How do modern mathematicians solve problems?
There is quite a lot of sitting and thinking with a notepad or blackboard, for me at least – I think most deeply about mathematics when I’m writing a lot. But for me it tends to be a balance of collaboration and solitary computation; often I’ll discuss potential techniques or interesting questions with my colleagues, then we’ll sit down separately and try to tease out whether any of our grandiose schemes will actually work. It’s very common that something which seems only a small conceptual hurdle in conversation turns out to be a significant technical difficulty once you try to set down rigorous mathematics.
Mathematics is not referred to as an experimental science, but I often find that it is. If I have an idea or question, I’ll nearly always try a simple or easy test case before putting in serious time trying to prove it. That feels a lot like an experiment to me, though fortunately the type that can be done outside an expensive or remote laboratory.
So, despite all our technological advancement, the go-tos are still blackboards and notepads. Are computers capable of this kind of problem solving or is exploring the unknown of mathematics fundamentally a human task?
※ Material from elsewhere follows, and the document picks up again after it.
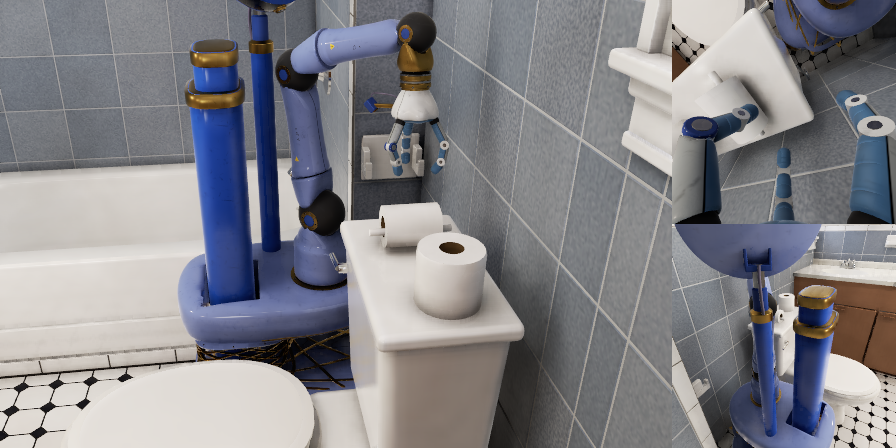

That’s a question that’s under a lot of debate now. I’m an optimist about progress, so my personal opinion is that yes, there will be a point at which my job can be done by a machine; but that’s not to say that that point will be in my lifetime. If you asked an artist the same question, I think you’d get a lot of objections, but I’d also assert the same answer: at some point in the future, machines will be capable of creating meaningful art. So, I don’t think it’s a fundamentally human pursuit, but that’s because I don’t think creativity is a fundamentally human pursuit.
Considering that computers compute so much better than us, where is it that they fall short in math?
So far, in the realm of mathematical proofs, very short. In particular, they have no idea how to ask an interesting question – at least, what humans would consider an interesting mathematical question.
Do you see advanced mathematical problem solving as creative or logical?
It’s both. The creativity is the top-level part of the work. It’s intuition and association and the ability to make connections based on prior experience. It’s about cooking up interesting questions, and noticing patterns, or realizing that something about this feels like something else I’ve thought about, and asking, “Is there some relationship between them?” It’s not until you sit down and crank out the very rigid, logical structure – which can result in beautiful proofs – that the straight forward logic comes in.
You’re coming to speak at JAI about the mathematics of symmetry – tell us a bit about that. How should we see symmetry as a mathematical concept?
Symmetry is a particularly great topic for understanding that notion of how mathematics is about abstract reasoning that I mentioned earlier. The mathematical notion of symmetry is invariance under change: can I apply a transformation to this object without changing it? This is an example of moving from the description of the object (round) to a description of its relationship to other things (in this case, itself).
A mathematician might be even more interested in the question: is its collection of symmetries a complete description of a circle? In other words, is it the only curve which can be rotated about any angle and remain the same? That’s a fun question to think about a little bit if you haven’t contemplated it before.
Symmetry is also a concept that is used in deep and abstract mathematics that is nonetheless interesting and accessible to non-mathematicians, as we see it every day in biology, art, and architecture. For me, that makes it particularly interesting to discuss with people who may have neutral or negative perceptions of the appeal of pure mathematics.